В Жене ему нравилась и чистота ее мыслей, и сердечность в обращении с людьми, ее природный ум, непосредственность, свидетельствовавшая столько же о простоте, сколько и о молодости; все было хорошо, а перешагнуть через порог он не мог.


С холодами свернулись последние полевые работы, выпал снег. Барак отеплили, обсыпали землей по самые окна, обложили дерном, законопатили щели. Заготовили на зиму дров, угля, подвезли продовольствия. Ни Грибов, ни Арбузов не тревожили больше группу.

Местные жители ушли в Тубек, остались только те, кто нужен был для камеральных работ да хозяйственного обслуживания.

Барак перегородили, оборудовали «вагонку» — полки в два этажа. Жене и поварихе Федоре, которую Абаканов шутя называл женщиной из шаров разного диаметра, отвели отдельную комнату, остальные поместились вместе.

Сидячая камеральная работа, непогода, оторванность от большой жизни вскоре начали взвинчивать людям нервы, все чаще прорывались то грубые окрики, то дерзкие ответы.

Перед сном, поздним вечером, изыскатели вспоминали гражданскую войну, раскулачивание, вспоминали начало революции, войну против кайзера, колчаковщину, походы Антанты, происки американцев и японцев, — и все это в сугубо личном преломлении.
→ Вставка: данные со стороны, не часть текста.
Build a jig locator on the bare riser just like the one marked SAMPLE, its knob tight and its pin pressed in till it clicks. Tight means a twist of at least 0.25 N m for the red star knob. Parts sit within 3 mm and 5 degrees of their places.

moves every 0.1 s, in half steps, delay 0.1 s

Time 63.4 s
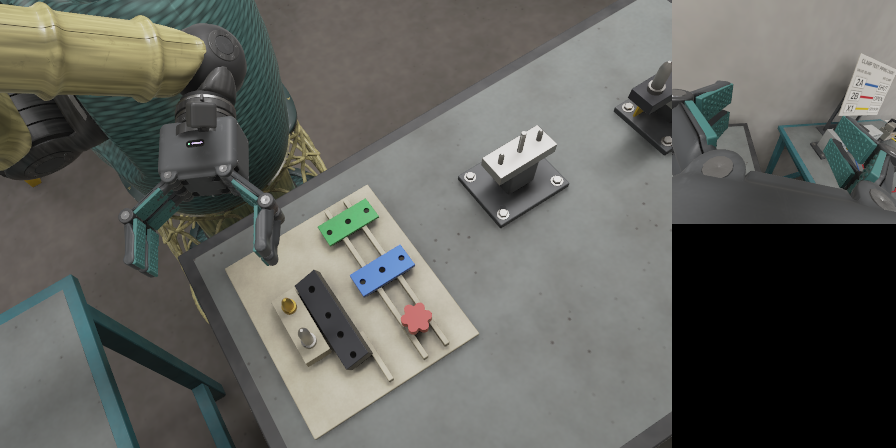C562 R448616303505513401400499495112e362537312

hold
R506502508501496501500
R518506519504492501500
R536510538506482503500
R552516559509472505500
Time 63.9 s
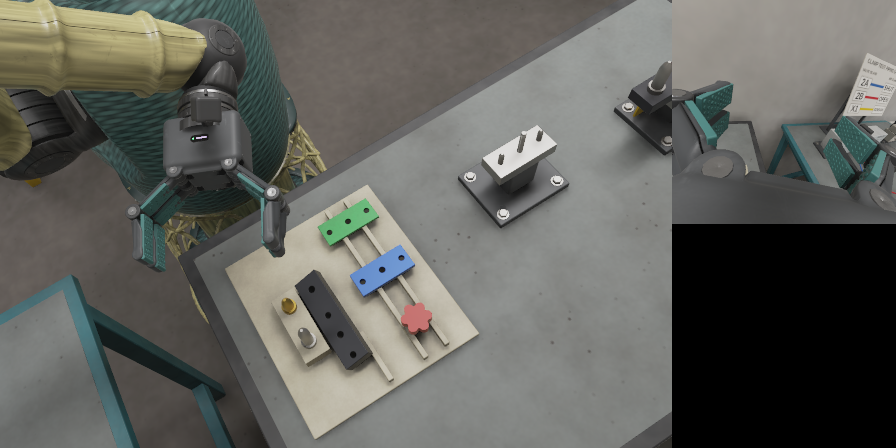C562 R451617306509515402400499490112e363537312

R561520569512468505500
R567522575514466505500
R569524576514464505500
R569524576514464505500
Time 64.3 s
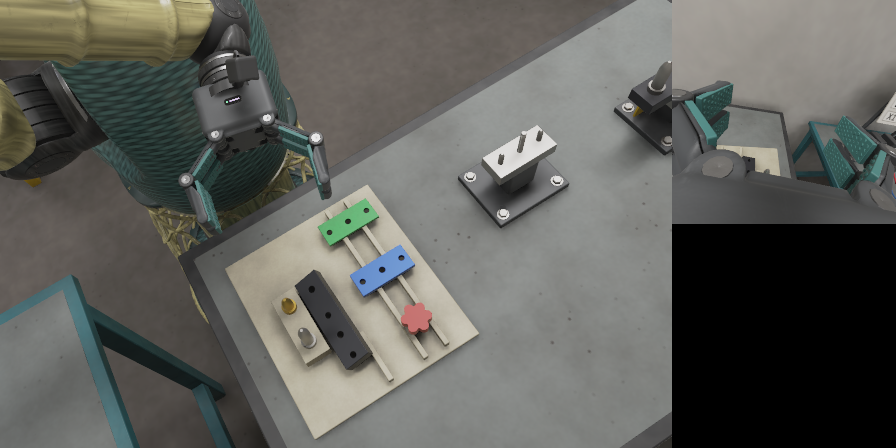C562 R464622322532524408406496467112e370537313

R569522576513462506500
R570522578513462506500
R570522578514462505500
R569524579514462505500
— В старом Кузнецке, — рассказывал Ипполит Аристархович, — ходила банда, грабила, для атамана тащили молодых девушек в церковь, клали их на престол, не иначе... А одну девушку распилили пилой-поперечкой, положив на козлы, как полено...

— На престол? — ужасался Коровкин-отец и крестился мелким косым крестом. — Свят... свят...

— А еще жил там знаменитый инженер Курако. Главарь и к Курако забрел однажды. Спрашивает: «Кто ты? Буржуй?» — «Нет, — отвечает, — рабочий». — «Показывай руки». Показывает. А руки у Курако, действительно, рабочие, знал я его немного. «Если рабочий, — говорит атаман, — так давай выпьем». И достает бутылку водки, наливает по стакану. Курако — раз! — и ваших нет. «Ты, я вижу, действительно, наш. Ну и живи». И ушел, не тронул Курако.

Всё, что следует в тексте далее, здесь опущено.